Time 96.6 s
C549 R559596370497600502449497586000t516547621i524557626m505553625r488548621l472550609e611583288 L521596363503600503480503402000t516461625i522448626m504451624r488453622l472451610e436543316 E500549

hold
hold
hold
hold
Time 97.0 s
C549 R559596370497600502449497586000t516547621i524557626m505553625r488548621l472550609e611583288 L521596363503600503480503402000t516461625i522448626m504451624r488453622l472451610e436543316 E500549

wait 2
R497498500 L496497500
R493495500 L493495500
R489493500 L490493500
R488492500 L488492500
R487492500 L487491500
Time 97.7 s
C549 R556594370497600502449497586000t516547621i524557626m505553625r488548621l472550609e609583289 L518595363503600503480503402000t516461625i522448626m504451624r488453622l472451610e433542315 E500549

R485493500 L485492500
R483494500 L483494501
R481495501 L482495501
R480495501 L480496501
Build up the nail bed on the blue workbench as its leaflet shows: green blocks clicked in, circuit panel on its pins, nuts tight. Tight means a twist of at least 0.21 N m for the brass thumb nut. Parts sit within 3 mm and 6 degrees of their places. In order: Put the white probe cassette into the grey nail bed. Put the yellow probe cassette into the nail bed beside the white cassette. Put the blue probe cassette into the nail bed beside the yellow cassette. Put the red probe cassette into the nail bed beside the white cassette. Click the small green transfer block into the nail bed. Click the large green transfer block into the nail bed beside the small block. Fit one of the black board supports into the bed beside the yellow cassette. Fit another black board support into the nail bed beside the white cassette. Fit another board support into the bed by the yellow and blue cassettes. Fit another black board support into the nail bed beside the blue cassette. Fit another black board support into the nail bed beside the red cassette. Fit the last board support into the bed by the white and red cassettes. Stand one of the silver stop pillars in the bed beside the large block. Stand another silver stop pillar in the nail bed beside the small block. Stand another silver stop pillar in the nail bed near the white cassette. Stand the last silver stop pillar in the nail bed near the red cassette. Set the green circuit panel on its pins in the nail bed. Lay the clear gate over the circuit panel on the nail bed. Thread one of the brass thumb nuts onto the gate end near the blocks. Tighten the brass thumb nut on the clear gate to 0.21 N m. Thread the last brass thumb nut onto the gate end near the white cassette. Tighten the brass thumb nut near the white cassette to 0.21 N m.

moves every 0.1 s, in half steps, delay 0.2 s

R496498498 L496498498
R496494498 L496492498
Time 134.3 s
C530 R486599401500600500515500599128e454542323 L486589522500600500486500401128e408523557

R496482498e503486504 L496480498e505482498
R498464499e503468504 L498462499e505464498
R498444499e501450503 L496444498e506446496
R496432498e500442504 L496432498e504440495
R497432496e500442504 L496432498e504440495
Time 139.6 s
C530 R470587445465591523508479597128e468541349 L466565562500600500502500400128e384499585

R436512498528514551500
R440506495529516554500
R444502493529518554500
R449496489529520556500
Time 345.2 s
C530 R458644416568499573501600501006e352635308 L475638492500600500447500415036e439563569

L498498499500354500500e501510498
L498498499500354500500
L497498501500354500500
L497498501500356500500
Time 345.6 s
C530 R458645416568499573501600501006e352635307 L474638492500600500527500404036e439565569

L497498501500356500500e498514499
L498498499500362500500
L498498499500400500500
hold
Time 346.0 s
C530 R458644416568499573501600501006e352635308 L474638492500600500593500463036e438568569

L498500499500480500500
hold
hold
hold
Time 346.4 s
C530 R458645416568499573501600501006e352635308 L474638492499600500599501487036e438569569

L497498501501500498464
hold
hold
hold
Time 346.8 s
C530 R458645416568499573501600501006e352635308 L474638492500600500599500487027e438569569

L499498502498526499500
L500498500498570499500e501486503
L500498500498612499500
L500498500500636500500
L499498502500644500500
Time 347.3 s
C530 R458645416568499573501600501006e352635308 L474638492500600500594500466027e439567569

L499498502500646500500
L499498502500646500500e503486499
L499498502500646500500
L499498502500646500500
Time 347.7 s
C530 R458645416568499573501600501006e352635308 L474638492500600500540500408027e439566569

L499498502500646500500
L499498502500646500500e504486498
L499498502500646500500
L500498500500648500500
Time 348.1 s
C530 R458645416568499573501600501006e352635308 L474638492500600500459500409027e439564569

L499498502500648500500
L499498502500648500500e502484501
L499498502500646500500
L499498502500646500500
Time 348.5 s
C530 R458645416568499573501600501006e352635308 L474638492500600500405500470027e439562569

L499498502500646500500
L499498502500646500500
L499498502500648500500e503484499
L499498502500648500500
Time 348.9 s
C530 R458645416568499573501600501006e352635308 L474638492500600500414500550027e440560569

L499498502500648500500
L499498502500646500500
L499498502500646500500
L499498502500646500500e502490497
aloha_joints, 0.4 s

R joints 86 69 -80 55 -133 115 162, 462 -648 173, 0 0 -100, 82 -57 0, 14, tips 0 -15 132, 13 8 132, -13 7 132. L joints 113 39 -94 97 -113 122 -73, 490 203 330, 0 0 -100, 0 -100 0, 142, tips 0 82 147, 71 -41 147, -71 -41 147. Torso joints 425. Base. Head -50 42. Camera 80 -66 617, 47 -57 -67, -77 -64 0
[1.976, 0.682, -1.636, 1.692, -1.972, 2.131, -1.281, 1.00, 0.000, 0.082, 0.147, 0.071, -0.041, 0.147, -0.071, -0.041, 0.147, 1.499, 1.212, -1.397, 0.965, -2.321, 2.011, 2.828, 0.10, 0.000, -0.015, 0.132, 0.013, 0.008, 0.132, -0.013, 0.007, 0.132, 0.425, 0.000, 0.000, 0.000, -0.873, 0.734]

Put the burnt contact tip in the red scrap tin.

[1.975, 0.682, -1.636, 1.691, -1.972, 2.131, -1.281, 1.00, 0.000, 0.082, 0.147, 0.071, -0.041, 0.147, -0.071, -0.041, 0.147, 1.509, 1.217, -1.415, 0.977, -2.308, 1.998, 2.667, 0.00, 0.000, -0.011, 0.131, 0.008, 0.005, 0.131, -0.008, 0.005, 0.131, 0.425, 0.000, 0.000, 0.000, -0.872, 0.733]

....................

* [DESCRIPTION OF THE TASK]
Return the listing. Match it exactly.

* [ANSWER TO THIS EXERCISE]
Time 96.6 s
C549 R559596370497600502449497586000t516547621i524557626m505553625r488548621l472550609e611583288 L521596363503600503480503402000t516461625i522448626m504451624r488453622l472451610e436543316 E500549

hold
hold
hold
hold
Time 97.0 s
C549 R559596370497600502449497586000t516547621i524557626m505553625r488548621l472550609e611583288 L521596363503600503480503402000t516461625i522448626m504451624r488453622l472451610e436543316 E500549

wait 2
R497498500 L496497500
R493495500 L493495500
R489493500 L490493500
R488492500 L488492500
R487492500 L487491500
Time 97.7 s
C549 R556594370497600502449497586000t516547621i524557626m505553625r488548621l472550609e609583289 L518595363503600503480503402000t516461625i522448626m504451624r488453622l472451610e433542315 E500549

R485493500 L485492500
R483494500 L483494501
R481495501 L482495501
R480495501 L480496501
Build up the nail bed on the blue workbench as its leaflet shows: green blocks clicked in, circuit panel on its pins, nuts tight. Tight means a twist of at least 0.21 N m for the brass thumb nut. Parts sit within 3 mm and 6 degrees of their places. In order: Put the white probe cassette into the grey nail bed. Put the yellow probe cassette into the nail bed beside the white cassette. Put the blue probe cassette into the nail bed beside the yellow cassette. Put the red probe cassette into the nail bed beside the white cassette. Click the small green transfer block into the nail bed. Click the large green transfer block into the nail bed beside the small block. Fit one of the black board supports into the bed beside the yellow cassette. Fit another black board support into the nail bed beside the white cassette. Fit another board support into the bed by the yellow and blue cassettes. Fit another black board support into the nail bed beside the blue cassette. Fit another black board support into the nail bed beside the red cassette. Fit the last board support into the bed by the white and red cassettes. Stand one of the silver stop pillars in the bed beside the large block. Stand another silver stop pillar in the nail bed beside the small block. Stand another silver stop pillar in the nail bed near the white cassette. Stand the last silver stop pillar in the nail bed near the red cassette. Set the green circuit panel on its pins in the nail bed. Lay the clear gate over the circuit panel on the nail bed. Thread one of the brass thumb nuts onto the gate end near the blocks. Tighten the brass thumb nut on the clear gate to 0.21 N m. Thread the last brass thumb nut onto the gate end near the white cassette. Tighten the brass thumb nut near the white cassette to 0.21 N m.

moves every 0.1 s, in half steps, delay 0.2 s

R496498498 L496498498
R496494498 L496492498
Time 134.3 s
C530 R486599401500600500515500599128e454542323 L486589522500600500486500401128e408523557

R496482498e503486504 L496480498e505482498
R498464499e503468504 L498462499e505464498
R498444499e501450503 L496444498e506446496
R496432498e500442504 L496432498e504440495
R497432496e500442504 L496432498e504440495
Time 139.6 s
C530 R470587445465591523508479597128e468541349 L466565562500600500502500400128e384499585

R436512498528514551500
R440506495529516554500
R444502493529518554500
R449496489529520556500
Time 345.2 s
C530 R458644416568499573501600501006e352635308 L475638492500600500447500415036e439563569

L498498499500354500500e501510498
L498498499500354500500
L497498501500354500500
L497498501500356500500
Time 345.6 s
C530 R458645416568499573501600501006e352635307 L474638492500600500527500404036e439565569

L497498501500356500500e498514499
L498498499500362500500
L498498499500400500500
hold
Time 346.0 s
C530 R458644416568499573501600501006e352635308 L474638492500600500593500463036e438568569

L498500499500480500500
hold
hold
hold
Time 346.4 s
C530 R458645416568499573501600501006e352635308 L474638492499600500599501487036e438569569

L497498501501500498464
hold
hold
hold
Time 346.8 s
C530 R458645416568499573501600501006e352635308 L474638492500600500599500487027e438569569

L499498502498526499500
L500498500498570499500e501486503
L500498500498612499500
L500498500500636500500
L499498502500644500500
Time 347.3 s
C530 R458645416568499573501600501006e352635308 L474638492500600500594500466027e439567569

L499498502500646500500
L499498502500646500500e503486499
L499498502500646500500
L499498502500646500500
Time 347.7 s
C530 R458645416568499573501600501006e352635308 L474638492500600500540500408027e439566569

L499498502500646500500
L499498502500646500500e504486498
L499498502500646500500
L500498500500648500500
Time 348.1 s
C530 R458645416568499573501600501006e352635308 L474638492500600500459500409027e439564569

L499498502500648500500
L499498502500648500500e502484501
L499498502500646500500
L499498502500646500500
Time 348.5 s
C530 R458645416568499573501600501006e352635308 L474638492500600500405500470027e439562569

L499498502500646500500
L499498502500646500500
L499498502500648500500e503484499
L499498502500648500500
Time 348.9 s
C530 R458645416568499573501600501006e352635308 L474638492500600500414500550027e440560569

L499498502500648500500
L499498502500646500500
L499498502500646500500
L499498502500646500500e502490497
aloha_joints, 0.4 s

R joints 86 69 -80 55 -133 115 162, 462 -648 173, 0 0 -100, 82 -57 0, 14, tips 0 -15 132, 13 8 132, -13 7 132. L joints 113 39 -94 97 -113 122 -73, 490 203 330, 0 0 -100, 0 -100 0, 142, tips 0 82 147, 71 -41 147, -71 -41 147. Torso joints 425. Base. Head -50 42. Camera 80 -66 617, 47 -57 -67, -77 -64 0
[1.976, 0.682, -1.636, 1.692, -1.972, 2.131, -1.281, 1.00, 0.000, 0.082, 0.147, 0.071, -0.041, 0.147, -0.071, -0.041, 0.147, 1.499, 1.212, -1.397, 0.965, -2.321, 2.011, 2.828, 0.10, 0.000, -0.015, 0.132, 0.013, 0.008, 0.132, -0.013, 0.007, 0.132, 0.425, 0.000, 0.000, 0.000, -0.873, 0.734]

Put the burnt contact tip in the red scrap tin.

[1.975, 0.682, -1.636, 1.691, -1.972, 2.131, -1.281, 1.00, 0.000, 0.082, 0.147, 0.071, -0.041, 0.147, -0.071, -0.041, 0.147, 1.509, 1.217, -1.415, 0.977, -2.308, 1.998, 2.667, 0.00, 0.000, -0.011, 0.131, 0.008, 0.005, 0.131, -0.008, 0.005, 0.131, 0.425, 0.000, 0.000, 0.000, -0.872, 0.733]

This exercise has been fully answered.